Alp Öktem, Eric DeLuca, Rodrigue Bashizi, Eric Paquin, Grace Tang
Congolese Swahili Machine Translation for Humanitarian Response
In: Africa NLP workshop organized within the 16th Conference of the European Chapter of the Association for Computational Linguistics (EACL2021)
2021 April 19; Virtual. 

Abstract

In this paper we describe our efforts to make a bidirectional Congolese Swahili (SWC) to French (FRA) neural machine translation system with the motivation of improving humanitarian translation workflows. For training, we created a 25,302-sentence general domain parallel corpus and combined it with publicly available data. Experimenting with low-resource methodologies like cross-dialect transfer and semi-supervised learning, we recorded improvements of up to 2.4 and 3.5 BLEU points in the SWC-FRA and FRA-SWC directions, respectively. We performed human evaluations to assess the usability of our models in a COVID-domain chatbot that operates in the Democratic Republic of Congo (DRC).

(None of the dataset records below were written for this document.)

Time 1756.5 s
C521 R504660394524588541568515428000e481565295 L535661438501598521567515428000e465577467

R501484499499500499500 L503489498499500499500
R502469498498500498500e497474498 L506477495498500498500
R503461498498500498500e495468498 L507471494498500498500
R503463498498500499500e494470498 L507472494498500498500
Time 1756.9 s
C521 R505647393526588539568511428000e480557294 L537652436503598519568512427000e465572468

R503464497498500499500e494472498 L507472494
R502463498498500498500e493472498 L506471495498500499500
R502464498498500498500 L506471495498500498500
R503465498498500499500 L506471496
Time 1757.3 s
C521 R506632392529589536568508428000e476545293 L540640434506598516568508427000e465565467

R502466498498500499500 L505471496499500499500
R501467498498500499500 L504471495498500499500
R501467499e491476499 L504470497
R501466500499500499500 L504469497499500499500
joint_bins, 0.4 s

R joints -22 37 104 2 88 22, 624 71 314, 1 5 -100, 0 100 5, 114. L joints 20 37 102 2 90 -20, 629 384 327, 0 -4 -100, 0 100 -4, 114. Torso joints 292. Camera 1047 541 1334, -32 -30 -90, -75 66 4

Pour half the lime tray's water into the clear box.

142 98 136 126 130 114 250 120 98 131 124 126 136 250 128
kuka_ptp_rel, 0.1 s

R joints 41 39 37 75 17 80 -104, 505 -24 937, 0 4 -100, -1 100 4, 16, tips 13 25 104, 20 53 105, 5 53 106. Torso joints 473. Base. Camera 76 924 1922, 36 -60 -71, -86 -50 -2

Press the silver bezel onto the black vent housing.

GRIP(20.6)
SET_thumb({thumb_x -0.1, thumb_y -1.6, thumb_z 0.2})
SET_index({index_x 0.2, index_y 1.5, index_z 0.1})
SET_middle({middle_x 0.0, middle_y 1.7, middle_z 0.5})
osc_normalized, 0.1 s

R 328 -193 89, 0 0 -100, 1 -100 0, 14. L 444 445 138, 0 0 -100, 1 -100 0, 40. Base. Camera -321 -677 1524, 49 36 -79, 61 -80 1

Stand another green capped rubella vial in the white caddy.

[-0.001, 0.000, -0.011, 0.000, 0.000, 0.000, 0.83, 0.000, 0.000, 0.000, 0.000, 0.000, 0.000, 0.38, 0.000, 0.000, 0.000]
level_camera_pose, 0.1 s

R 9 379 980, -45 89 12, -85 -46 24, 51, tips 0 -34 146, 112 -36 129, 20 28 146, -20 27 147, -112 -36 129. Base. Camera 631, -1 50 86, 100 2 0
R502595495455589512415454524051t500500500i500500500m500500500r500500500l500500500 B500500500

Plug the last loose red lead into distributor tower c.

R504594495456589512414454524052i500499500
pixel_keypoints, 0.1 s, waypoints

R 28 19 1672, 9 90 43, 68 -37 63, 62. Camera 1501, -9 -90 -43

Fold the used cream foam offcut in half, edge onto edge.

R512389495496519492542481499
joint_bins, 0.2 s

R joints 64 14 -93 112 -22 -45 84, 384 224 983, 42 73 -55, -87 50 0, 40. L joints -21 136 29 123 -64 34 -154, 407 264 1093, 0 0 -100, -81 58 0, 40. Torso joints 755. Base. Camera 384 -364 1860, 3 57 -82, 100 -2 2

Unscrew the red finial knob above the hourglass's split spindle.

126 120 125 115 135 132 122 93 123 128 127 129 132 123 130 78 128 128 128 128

Direct assessment in the SWC-FRA direction demonstrated an average quality ranking of 6.3 out of 10 with 75% of the target strings conveying the main message of the source text. For the FRA-SWC direction, our preliminary tests on post-editing assessment showed its potential usefulness for machine-assisted translation. We make our models, datasets containing up to 1 million sentences, our development pipeline, and a translator web-app available for public use.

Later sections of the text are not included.